Our research has focused for more than 20 years on developing effective computational methods to predict the function, structure and specificity of proteins from the amino acid sequence. This has included work to characterise and predict protein-protein interactions from 3D structural information (e.g. ) as well as from sequences and related data (e.g.
[2, 3]). Much of this experience is encapsulated in widely used software tools that include the Jalview sequence analysis workbench which has over 70,000 regular users world-wide and JPred which performs up to 250,000 predictions of secondary structure and other features from the amino acid sequence for scientists in laboratories in the UK and internationally. Together, Jalview and JPred have accumulated over 7,000 citations to the papers that describe them which shows the broad and important impact of this methodological research.
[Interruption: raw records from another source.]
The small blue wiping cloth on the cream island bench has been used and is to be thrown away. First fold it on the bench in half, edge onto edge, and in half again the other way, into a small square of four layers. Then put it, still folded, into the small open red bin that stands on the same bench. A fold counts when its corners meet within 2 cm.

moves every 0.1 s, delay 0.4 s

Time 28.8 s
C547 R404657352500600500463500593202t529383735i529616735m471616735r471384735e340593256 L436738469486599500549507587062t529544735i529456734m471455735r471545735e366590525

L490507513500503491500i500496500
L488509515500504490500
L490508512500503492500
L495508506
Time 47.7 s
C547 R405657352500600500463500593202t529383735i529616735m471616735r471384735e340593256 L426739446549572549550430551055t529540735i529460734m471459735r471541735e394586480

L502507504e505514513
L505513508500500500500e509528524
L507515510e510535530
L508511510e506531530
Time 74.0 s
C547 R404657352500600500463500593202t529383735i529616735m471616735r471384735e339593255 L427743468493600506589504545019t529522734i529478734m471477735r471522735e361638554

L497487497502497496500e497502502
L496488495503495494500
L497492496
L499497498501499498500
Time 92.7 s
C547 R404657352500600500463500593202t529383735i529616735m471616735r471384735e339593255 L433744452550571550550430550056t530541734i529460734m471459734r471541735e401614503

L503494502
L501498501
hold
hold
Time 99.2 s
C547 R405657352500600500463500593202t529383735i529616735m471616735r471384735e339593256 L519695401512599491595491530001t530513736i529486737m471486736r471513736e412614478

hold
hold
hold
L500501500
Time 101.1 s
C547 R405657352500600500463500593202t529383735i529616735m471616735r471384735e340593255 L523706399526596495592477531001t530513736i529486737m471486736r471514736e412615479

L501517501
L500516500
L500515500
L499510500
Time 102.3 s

Rapid advances in DNA sequencing technology over recent years have stimulated the large-scale sequencing of populations of single species. There is now publically available data on variation for over 200,000 human individuals, human cancers, bacterial strains, major food crops (e.g. wheat and barley) and animals (e.g. cow). While most effort to date has focussed on exploiting these data to identify variants involved in genetic disease, the variation data provides a completely new resource to inform details of protein structure, function and interactions within a species. Recent work from our group (MacGowan et al, 2017, submitted) has demonstrated that variation data can identify key residues important in protein-ligand and protein-protein interactions in over 200 protein domain families. This Ph.D. project will build on these findings first to develop machine learning methods that combine this information with other indicators of protein-protein interaction to improve the accuracy and specificity of our established methods. The project will focus initially on sites within multi-domain proteins and follow-up the initial predictions by applying molecular dynamics simulations to explore which sites are most likely to be functionally important. The co-supervisor Dr Andrei Pisliakov is an expert in MD simulation techniques and has applied these methods recently to multi-domain proteins to probe the effect of observed mutations on domain-domain interactions and structure.
This project will train the student in software development and advanced bioinformatics research techniques including machine learning noSQL technology and statistics as well as established MD simulation methods. On completion of the Ph.D. the student will be well prepared for a research career in bioinformatics/biophysics, but also have excellent transferrable skills appropriate to careers in Big Data analytics or software engineering.
1. Jefferson, E.R., Walsh, T.P., and Barton, G.J., A comparison of SCOP and CATH with respect to domain-domain interactions. Proteins, 2008. 70(1): p. 54-62.
2. McDowall, M.D., Scott, M.S., and Barton, G.J., PIPs: human protein-protein interaction prediction database. Nucleic Acids Res, 2009. 37(Database issue): p. D651-6.
3. Scott, M.S. and Barton, G.J., Probabilistic prediction and ranking of human protein-protein interactions. BMC Bioinformatics, 2007. 8: p. 239.